Justin and Samantha Juray are further along with their plans to reopen Just-In-Time Recreation, the first place that Card opened fire. They have been ripping up floors, repainting, and putting in new seating.

“We’re just trying to change it a bit so that when people come in, it’s not a complete reminder of prior,” Samantha Juray says. “Or of the event.”

Juray says that at first, Justin was “dead set” against reopening.

“Within a week after, we knew that we had to reopen,” Juray says. “Because the community kept asking us, and we knew that everybody kind of needed it.”

They got support from the Bowling Proprietors’ Association of America, which waived its annual fees, provided equipment upgrades and sent employees Christmas gift cards.

“We’re like Americana. A lot of small towns, we’re the place where everybody goes to hang out,” said Frank DeSocio, the association’s executive director.

Other businesses where mass shootings have occurred have taken various approaches afterward. In Aurora, Colorado, a movie theater where 12 people were killed in 2012 later reopened under a new name. The city of Orlando, Florida, last year agreed to buy the Pulse nightclub site to create a memorial to the 49 people killed there in 2016.

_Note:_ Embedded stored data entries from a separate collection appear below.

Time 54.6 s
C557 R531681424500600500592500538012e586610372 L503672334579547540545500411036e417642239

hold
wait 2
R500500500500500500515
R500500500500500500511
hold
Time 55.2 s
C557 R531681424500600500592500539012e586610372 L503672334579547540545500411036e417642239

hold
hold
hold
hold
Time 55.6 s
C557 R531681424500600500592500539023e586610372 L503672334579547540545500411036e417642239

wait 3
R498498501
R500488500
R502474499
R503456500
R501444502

The Jurays hope to reopen in March or April. They also plan to keep the name. When they bought the bowling alley nearly three years ago, the owner was days away from shutting it down. Hence Just-In-Time, which also fit with Justin’s name.

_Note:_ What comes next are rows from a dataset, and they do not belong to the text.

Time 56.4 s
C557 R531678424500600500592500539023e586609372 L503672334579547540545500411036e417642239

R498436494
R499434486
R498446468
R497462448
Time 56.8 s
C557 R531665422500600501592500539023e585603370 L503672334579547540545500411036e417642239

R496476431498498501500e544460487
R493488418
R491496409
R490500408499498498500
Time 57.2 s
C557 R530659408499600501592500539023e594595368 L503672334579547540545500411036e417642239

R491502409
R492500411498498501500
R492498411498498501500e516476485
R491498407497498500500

“It was a place — or it is a place — where people get to come together, and spend time with friends and family, or create friends and family,” says Samantha Juray. “It’s a safe place.”

Two of their employees died in the shooting. The other 17 are all coming back, she says.

One is 69-year-old Tom Giberti, who has worked at the bowling alley for 20 years and is credited with saving at least four children that night.

Giberti recalls that he had just grabbed a screwdriver and was working near the back of the bowling alley when he heard the shots, which he initially thought were bowling balls thudding into the back of the lanes. He saw the panic on people’s faces and the flashes from a gun muzzle.

“I ran up to the kids and I got behind them,” Giberti says. “And I and got them back through the door, and as I turned to go through the door is when he shot me.”

One bullet remains wedged behind his left knee. A second blew clean through the side of his right leg, somehow missing bones and arteries. Giberti says he also took shrapnel in both legs, as bowling balls and machinery exploded around him.

Despite having surgery, and then treatment for a subsequent infection, Giberti looked spritely as he walked around greeting friends at a concert in Lewiston this month that was organized by local musician Ken Goodman to raise money for the two businesses.

How is Giberti even walking?

“It’s amazing. I can’t tell you why,” he says. “I’ve seen what it did to the machinery. I’ve seen what it did to others. I don’t know. My legs should have been blown right off. Either one of them.”

Giberti says it took him a few visits before he could bring himself to go back to the area where he was shot. Now, he can’t wait for the reopening.

“I’m really excited for it,” Giberti says. “It’s going to be huge for the community.”